The differential diagnosis between gastrointestinal symptoms of COVID-19 infection, SARS-CoV-2-induced colitis or de novo IBD, and an IBD flare associated with COVID-19 infection can be problematic. Also, multiple concerns were raised about the safety of IBD medications, primarily azathioprine and biologic therapies, during the COVID-19 pandemic, as they often suppress the immune system and can be associated with an increased risk of severe infections [11]. However, most international groups recommend that patients with an established diagnosis of IBD should remain on their pre-pandemic IBD therapy that was successful in inducing and maintaining remission [12].

Although in the case of IBD associated with confirmed COVID-19 infection, experts recommend modification of IBD therapy, mostly to decrease oral corticosteroids or switch to budesonide and delay biological therapy for two weeks until recovery [13], in some cases, infliximab initiation in IBD patients with active disease and COVID-19 appeared to be effective in the improvement of both pulmonary and digestive symptoms [14].

In our case, our patients had a mild COVID-19 infection associated with mild and severe UC flare-ups.
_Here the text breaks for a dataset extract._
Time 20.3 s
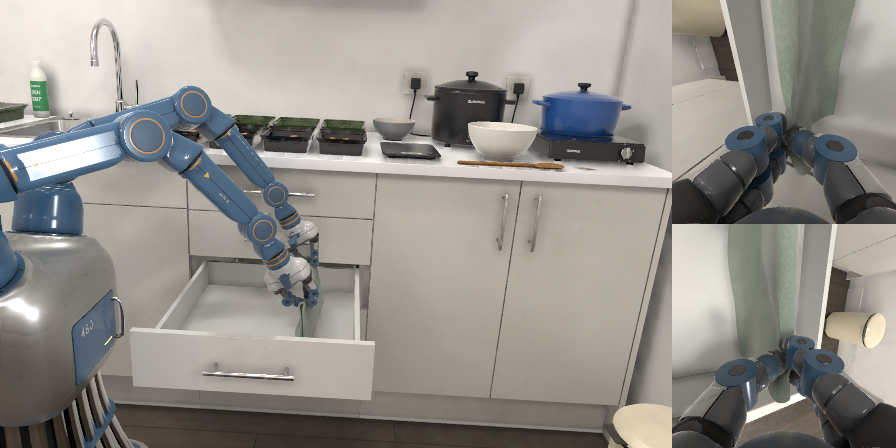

We decided to optimize the patient’s treatment, mainly with topical 5-ASA, instead of intensifying or modifying their treatment. We obtained good clinical results with an improvement in their symptoms after one to two days and no endoscopic signs of severity.

However, the decision to optimize or modify the patient’s treatment must be discussed on a case-by-case basis and requires close monitoring of the patient, at least during the first week.

The management of IBD flare-ups associated with COVID-19 infection remains controversial and challenging for healthcare workers. Through our patients, the optimization of the treatment with 5-ASA appears to be a satisfactory option in the management of UC flare-ups associated with mild COVID-19 infection. However, studies with a larger population are needed to confirm this hypothesis.